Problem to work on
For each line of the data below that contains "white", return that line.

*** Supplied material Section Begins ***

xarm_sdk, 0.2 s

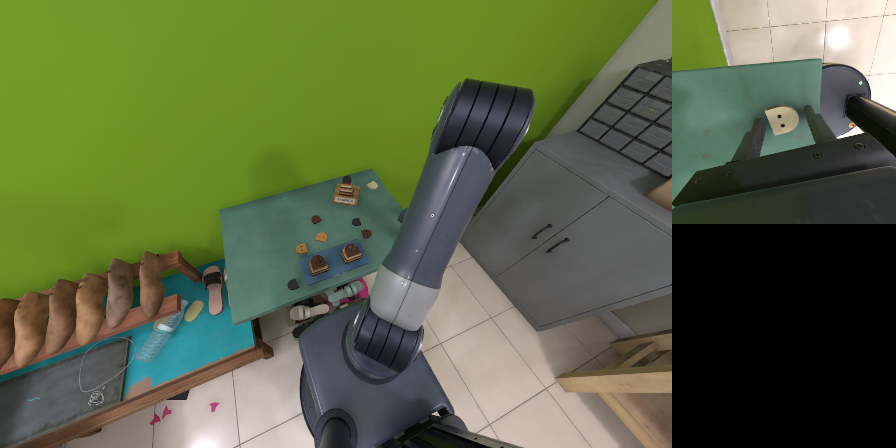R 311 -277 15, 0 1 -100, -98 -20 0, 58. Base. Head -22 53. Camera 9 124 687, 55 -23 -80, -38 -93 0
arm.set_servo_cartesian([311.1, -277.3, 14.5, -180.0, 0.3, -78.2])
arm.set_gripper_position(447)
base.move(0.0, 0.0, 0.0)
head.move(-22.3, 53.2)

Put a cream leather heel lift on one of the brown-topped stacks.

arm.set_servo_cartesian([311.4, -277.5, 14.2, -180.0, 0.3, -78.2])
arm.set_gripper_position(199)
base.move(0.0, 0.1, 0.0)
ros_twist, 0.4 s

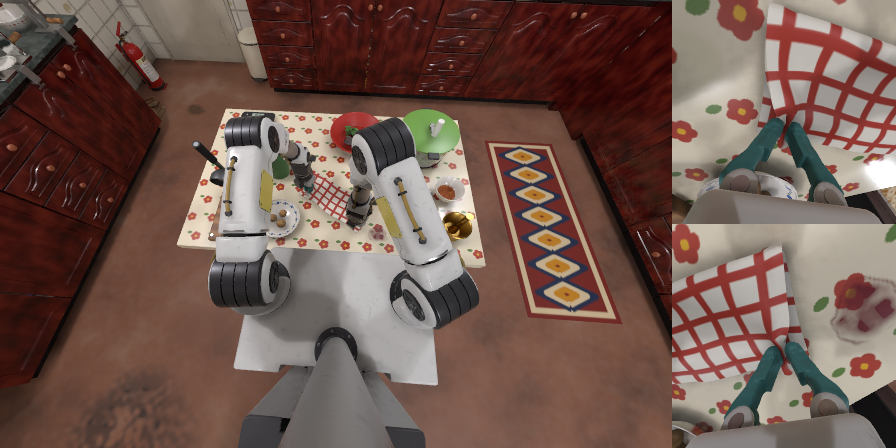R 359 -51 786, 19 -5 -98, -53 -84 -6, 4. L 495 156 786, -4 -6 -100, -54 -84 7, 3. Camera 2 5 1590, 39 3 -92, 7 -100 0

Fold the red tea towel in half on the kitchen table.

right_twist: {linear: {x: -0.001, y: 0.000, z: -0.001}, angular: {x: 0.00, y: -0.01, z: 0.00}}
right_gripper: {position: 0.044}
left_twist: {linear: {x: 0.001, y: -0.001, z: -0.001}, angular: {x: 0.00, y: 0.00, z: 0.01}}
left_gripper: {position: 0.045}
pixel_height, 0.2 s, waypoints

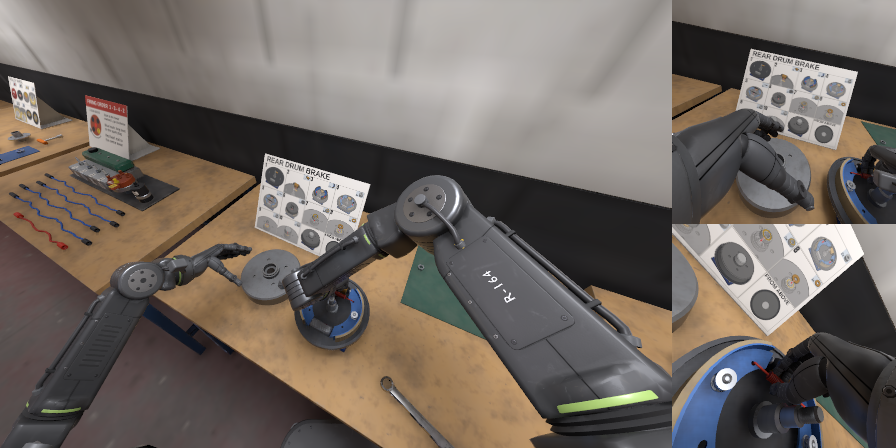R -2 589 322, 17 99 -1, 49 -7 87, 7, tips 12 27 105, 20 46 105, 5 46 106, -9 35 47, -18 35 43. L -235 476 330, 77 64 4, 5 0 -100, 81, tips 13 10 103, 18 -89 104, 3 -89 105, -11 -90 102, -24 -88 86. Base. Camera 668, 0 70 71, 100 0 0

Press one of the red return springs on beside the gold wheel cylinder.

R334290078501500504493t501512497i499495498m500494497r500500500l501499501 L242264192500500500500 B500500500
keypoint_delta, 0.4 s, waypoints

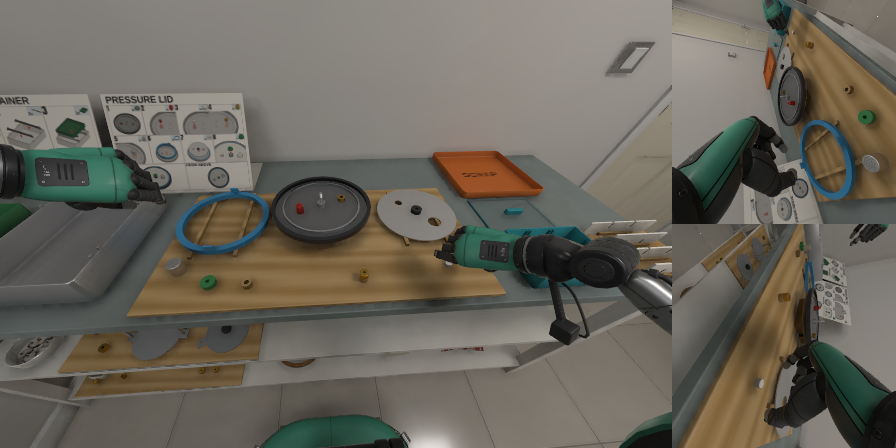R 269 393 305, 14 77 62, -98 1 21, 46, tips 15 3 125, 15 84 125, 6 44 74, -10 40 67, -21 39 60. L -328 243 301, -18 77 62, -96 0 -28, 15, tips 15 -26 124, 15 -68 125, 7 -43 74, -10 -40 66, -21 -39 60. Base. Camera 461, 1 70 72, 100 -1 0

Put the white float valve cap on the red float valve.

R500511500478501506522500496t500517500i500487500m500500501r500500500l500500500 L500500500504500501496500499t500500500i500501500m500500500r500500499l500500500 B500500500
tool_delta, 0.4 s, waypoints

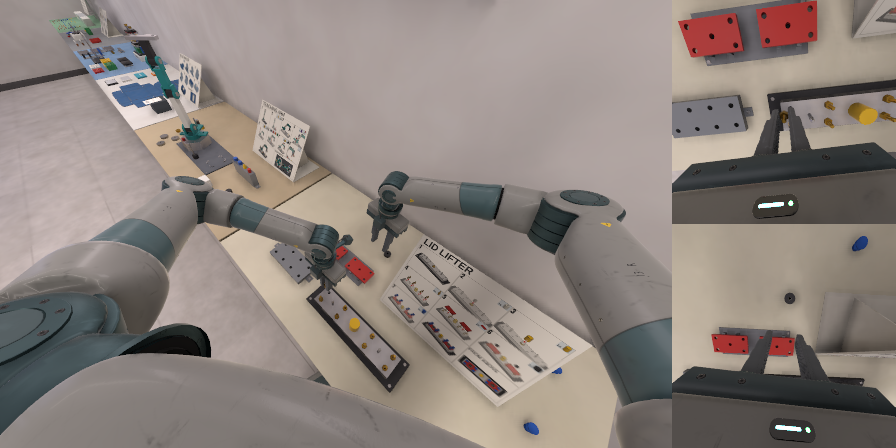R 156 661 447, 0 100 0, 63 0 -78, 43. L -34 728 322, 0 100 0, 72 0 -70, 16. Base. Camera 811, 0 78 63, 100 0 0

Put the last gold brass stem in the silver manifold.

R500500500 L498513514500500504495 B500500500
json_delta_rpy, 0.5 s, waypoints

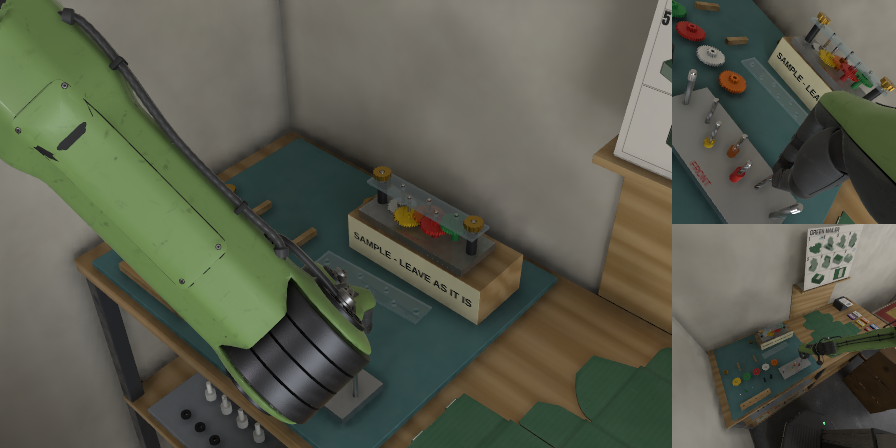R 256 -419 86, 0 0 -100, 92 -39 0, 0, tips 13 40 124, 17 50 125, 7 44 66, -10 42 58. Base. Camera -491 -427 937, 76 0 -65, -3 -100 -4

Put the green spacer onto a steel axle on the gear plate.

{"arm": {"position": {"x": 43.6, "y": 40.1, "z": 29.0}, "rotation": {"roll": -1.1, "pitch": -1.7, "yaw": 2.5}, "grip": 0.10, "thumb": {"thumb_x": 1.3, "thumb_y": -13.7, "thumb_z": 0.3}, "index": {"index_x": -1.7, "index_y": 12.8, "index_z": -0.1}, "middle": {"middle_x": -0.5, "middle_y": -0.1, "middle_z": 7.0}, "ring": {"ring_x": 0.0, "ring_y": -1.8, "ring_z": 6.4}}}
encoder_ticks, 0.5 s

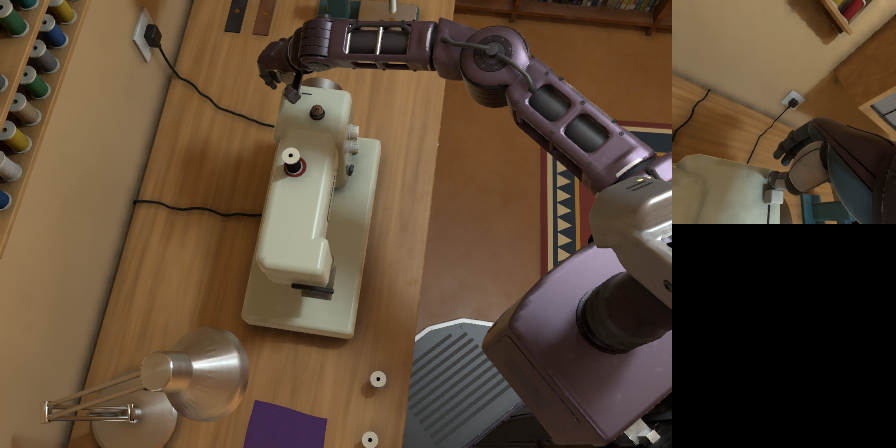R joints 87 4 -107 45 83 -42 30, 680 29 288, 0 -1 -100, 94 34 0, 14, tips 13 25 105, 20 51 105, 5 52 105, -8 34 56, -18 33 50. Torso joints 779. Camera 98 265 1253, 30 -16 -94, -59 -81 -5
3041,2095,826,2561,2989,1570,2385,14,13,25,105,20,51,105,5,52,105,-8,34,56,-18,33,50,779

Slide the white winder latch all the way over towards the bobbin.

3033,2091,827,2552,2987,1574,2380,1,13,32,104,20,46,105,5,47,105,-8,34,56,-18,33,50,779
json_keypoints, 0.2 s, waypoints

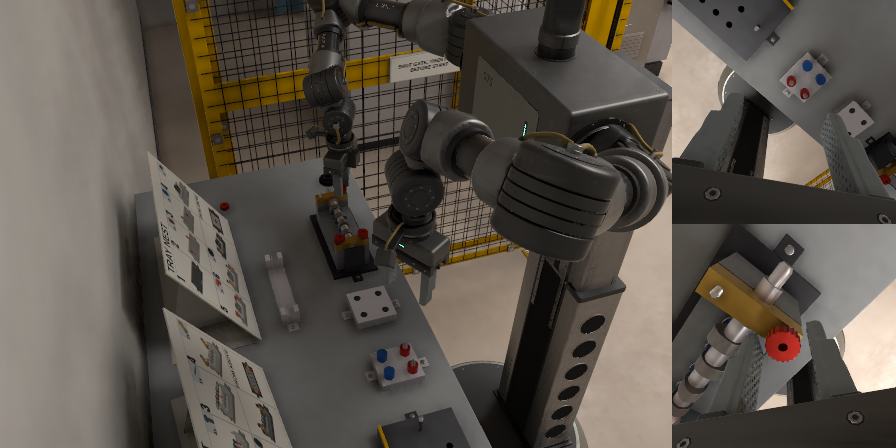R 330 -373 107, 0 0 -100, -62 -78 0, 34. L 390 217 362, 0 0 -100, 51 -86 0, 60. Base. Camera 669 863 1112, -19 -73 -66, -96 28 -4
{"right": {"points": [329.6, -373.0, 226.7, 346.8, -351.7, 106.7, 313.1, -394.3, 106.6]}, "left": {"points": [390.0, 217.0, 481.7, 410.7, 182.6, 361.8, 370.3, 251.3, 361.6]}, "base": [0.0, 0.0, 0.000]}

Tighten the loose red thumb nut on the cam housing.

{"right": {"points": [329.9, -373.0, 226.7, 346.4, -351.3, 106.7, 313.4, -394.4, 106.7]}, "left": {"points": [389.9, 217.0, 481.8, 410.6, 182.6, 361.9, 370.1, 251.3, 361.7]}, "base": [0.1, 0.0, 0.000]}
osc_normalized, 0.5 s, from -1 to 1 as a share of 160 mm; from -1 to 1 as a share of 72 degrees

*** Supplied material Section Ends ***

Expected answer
Put the white float valve cap on the red float valve.
Slide the white winder latch all the way over towards the bobbin.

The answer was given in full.